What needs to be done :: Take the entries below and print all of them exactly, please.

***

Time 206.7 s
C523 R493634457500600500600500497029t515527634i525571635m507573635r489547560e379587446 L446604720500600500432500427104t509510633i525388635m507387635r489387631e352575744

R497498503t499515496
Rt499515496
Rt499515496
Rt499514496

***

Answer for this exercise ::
Time 206.7 s
C523 R493634457500600500600500497029t515527634i525571635m507573635r489547560e379587446 L446604720500600500432500427104t509510633i525388635m507387635r489387631e352575744

R497498503t499515496
Rt499515496
Rt499515496
Rt499514496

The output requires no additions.